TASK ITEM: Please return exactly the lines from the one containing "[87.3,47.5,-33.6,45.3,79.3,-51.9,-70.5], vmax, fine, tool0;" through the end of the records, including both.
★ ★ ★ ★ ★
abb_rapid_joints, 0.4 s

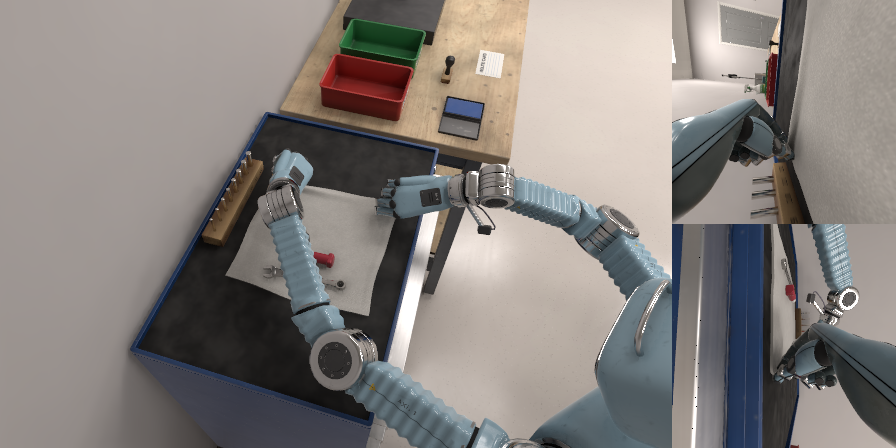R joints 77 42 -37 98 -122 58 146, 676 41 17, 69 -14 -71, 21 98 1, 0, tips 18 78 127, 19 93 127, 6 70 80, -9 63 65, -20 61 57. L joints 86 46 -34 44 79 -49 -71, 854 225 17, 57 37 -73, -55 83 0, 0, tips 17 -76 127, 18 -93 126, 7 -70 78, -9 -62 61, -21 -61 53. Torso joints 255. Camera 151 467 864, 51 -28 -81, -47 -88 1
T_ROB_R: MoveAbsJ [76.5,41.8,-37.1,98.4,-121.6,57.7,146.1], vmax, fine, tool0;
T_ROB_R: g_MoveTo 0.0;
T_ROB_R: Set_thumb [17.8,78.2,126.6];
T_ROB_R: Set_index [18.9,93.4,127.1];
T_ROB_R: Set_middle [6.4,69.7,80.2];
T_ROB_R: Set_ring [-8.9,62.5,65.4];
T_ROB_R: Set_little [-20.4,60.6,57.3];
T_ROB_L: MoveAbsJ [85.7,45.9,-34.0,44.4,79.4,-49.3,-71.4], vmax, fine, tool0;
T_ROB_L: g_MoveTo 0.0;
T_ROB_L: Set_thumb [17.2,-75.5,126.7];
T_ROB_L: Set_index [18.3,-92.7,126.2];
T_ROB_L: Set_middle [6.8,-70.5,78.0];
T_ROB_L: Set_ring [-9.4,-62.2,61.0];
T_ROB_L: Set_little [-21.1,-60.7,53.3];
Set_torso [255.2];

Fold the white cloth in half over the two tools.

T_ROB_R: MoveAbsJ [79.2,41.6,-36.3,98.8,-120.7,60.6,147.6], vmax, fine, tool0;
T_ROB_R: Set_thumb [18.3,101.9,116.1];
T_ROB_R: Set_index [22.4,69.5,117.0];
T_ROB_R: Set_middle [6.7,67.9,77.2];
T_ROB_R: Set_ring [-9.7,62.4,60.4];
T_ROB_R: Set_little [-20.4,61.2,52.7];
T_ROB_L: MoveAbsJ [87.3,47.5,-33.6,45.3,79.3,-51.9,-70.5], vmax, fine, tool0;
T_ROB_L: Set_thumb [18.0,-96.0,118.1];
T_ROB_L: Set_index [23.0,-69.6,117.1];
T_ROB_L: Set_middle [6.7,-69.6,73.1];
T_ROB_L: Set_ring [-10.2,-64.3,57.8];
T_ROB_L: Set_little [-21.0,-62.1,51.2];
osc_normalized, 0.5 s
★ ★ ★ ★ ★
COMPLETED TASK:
T_ROB_L: MoveAbsJ [87.3,47.5,-33.6,45.3,79.3,-51.9,-70.5], vmax, fine, tool0;
T_ROB_L: Set_thumb [18.0,-96.0,118.1];
T_ROB_L: Set_index [23.0,-69.6,117.1];
T_ROB_L: Set_middle [6.7,-69.6,73.1];
T_ROB_L: Set_ring [-10.2,-64.3,57.8];
T_ROB_L: Set_little [-21.0,-62.1,51.2];
osc_normalized, 0.5 s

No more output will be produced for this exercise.